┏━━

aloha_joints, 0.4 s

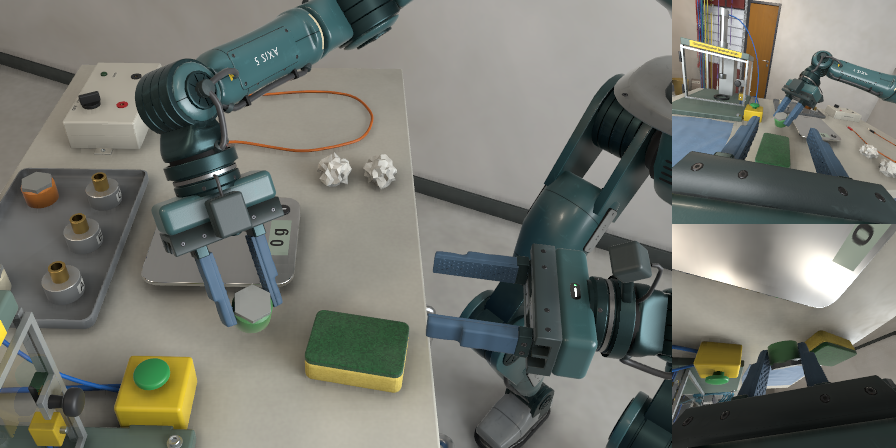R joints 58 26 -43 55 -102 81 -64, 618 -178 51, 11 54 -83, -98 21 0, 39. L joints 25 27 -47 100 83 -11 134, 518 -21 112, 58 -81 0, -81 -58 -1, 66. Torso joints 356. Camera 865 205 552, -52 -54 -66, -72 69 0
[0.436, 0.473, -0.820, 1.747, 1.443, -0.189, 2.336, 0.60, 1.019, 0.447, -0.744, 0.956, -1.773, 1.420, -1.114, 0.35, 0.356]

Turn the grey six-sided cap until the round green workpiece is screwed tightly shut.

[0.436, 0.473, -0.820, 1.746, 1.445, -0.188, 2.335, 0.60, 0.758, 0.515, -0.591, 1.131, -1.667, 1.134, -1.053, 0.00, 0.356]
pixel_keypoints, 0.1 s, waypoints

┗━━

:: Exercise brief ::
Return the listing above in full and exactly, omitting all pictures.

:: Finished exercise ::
aloha_joints, 0.4 s

R joints 58 26 -43 55 -102 81 -64, 618 -178 51, 11 54 -83, -98 21 0, 39. L joints 25 27 -47 100 83 -11 134, 518 -21 112, 58 -81 0, -81 -58 -1, 66. Torso joints 356. Camera 865 205 552, -52 -54 -66, -72 69 0
[0.436, 0.473, -0.820, 1.747, 1.443, -0.189, 2.336, 0.60, 1.019, 0.447, -0.744, 0.956, -1.773, 1.420, -1.114, 0.35, 0.356]

Turn the grey six-sided cap until the round green workpiece is screwed tightly shut.

[0.436, 0.473, -0.820, 1.746, 1.445, -0.188, 2.335, 0.60, 0.758, 0.515, -0.591, 1.131, -1.667, 1.134, -1.053, 0.00, 0.356]
pixel_keypoints, 0.1 s, waypoints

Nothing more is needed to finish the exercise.